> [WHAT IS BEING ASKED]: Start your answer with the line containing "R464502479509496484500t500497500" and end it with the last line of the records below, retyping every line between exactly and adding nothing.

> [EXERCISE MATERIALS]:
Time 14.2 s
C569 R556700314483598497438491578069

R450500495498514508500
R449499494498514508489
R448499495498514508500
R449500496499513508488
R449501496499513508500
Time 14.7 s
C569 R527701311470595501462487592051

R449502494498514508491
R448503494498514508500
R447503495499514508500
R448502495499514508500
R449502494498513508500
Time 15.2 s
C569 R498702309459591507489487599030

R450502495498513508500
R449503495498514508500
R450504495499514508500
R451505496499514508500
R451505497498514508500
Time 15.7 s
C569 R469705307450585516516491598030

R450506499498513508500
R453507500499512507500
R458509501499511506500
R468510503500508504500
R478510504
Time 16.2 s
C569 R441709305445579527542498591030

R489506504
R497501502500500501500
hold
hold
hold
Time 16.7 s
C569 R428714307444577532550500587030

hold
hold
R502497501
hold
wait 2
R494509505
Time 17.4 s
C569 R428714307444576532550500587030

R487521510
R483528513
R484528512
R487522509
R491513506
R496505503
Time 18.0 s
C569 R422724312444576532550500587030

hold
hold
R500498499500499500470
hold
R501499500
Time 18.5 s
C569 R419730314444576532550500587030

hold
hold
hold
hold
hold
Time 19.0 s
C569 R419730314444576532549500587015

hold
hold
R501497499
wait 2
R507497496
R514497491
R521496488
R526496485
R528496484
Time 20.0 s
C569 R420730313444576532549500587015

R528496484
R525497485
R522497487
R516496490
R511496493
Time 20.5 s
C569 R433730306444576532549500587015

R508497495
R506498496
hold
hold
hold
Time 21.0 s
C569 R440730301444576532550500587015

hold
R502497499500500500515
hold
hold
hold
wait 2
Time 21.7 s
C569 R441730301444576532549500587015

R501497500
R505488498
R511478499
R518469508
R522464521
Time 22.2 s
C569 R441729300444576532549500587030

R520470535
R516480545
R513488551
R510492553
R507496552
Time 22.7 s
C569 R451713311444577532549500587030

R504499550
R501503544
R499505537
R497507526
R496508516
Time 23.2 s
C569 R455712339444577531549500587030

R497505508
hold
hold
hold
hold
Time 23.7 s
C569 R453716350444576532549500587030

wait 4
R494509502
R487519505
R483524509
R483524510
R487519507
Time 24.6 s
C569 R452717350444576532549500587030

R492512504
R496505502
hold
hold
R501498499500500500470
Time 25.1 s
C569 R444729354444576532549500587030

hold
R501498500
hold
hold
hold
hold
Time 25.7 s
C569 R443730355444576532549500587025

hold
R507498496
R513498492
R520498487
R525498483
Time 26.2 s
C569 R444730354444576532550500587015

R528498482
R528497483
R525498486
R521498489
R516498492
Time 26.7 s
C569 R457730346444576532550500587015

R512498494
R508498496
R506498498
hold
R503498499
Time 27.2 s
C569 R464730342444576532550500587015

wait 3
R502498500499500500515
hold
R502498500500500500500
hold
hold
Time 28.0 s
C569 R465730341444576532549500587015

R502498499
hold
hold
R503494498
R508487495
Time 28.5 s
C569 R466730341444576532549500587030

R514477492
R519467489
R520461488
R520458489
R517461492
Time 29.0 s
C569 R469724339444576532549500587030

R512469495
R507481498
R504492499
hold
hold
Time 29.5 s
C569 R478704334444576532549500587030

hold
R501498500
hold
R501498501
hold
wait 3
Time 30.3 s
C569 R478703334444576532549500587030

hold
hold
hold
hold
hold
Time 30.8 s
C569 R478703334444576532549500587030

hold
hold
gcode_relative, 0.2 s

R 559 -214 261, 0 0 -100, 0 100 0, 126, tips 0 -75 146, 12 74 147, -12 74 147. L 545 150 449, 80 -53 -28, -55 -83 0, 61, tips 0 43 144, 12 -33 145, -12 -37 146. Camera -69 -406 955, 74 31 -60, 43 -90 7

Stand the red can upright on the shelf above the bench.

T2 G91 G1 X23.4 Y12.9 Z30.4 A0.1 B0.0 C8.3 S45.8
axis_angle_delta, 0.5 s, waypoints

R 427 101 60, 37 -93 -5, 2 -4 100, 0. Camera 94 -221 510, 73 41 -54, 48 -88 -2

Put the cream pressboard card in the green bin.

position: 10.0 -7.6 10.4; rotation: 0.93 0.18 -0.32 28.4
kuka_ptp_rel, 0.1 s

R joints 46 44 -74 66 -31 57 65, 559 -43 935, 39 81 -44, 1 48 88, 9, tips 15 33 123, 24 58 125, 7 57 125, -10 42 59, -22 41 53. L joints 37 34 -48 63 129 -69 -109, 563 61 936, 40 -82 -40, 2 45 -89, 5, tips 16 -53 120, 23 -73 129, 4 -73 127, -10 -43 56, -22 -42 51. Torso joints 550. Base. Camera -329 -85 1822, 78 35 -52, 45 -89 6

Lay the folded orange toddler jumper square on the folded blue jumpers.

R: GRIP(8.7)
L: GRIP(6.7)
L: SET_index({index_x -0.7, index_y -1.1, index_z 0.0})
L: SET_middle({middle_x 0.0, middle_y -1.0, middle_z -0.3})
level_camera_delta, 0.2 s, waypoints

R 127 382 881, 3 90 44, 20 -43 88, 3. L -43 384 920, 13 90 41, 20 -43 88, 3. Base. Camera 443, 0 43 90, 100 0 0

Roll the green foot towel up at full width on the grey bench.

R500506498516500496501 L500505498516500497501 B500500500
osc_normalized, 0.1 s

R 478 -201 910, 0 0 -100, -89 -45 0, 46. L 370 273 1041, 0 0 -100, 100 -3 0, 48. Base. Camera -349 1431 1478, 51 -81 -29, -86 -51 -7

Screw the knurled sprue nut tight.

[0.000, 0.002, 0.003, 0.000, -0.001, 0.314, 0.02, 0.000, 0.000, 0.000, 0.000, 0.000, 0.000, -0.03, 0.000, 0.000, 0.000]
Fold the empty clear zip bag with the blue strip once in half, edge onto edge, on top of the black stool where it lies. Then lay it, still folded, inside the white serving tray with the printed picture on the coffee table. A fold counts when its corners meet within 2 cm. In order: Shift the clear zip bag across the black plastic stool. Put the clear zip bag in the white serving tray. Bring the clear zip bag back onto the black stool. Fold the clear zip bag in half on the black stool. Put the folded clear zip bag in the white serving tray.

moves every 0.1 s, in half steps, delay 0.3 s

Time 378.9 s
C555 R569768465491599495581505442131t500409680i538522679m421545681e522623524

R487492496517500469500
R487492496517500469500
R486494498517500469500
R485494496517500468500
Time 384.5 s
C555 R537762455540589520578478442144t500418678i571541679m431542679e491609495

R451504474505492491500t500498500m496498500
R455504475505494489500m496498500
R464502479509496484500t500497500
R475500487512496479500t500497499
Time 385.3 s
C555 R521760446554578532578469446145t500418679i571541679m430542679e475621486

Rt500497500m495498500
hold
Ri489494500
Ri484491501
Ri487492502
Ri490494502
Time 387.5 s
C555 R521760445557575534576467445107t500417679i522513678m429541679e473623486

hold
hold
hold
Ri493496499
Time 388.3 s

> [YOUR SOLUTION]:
R464502479509496484500t500497500
R475500487512496479500t500497499
Time 385.3 s
C555 R521760446554578532578469446145t500418679i571541679m430542679e475621486

Rt500497500m495498500
hold
Ri489494500
Ri484491501
Ri487492502
Ri490494502
Time 387.5 s
C555 R521760445557575534576467445107t500417679i522513678m429541679e473623486

hold
hold
hold
Ri493496499
Time 388.3 s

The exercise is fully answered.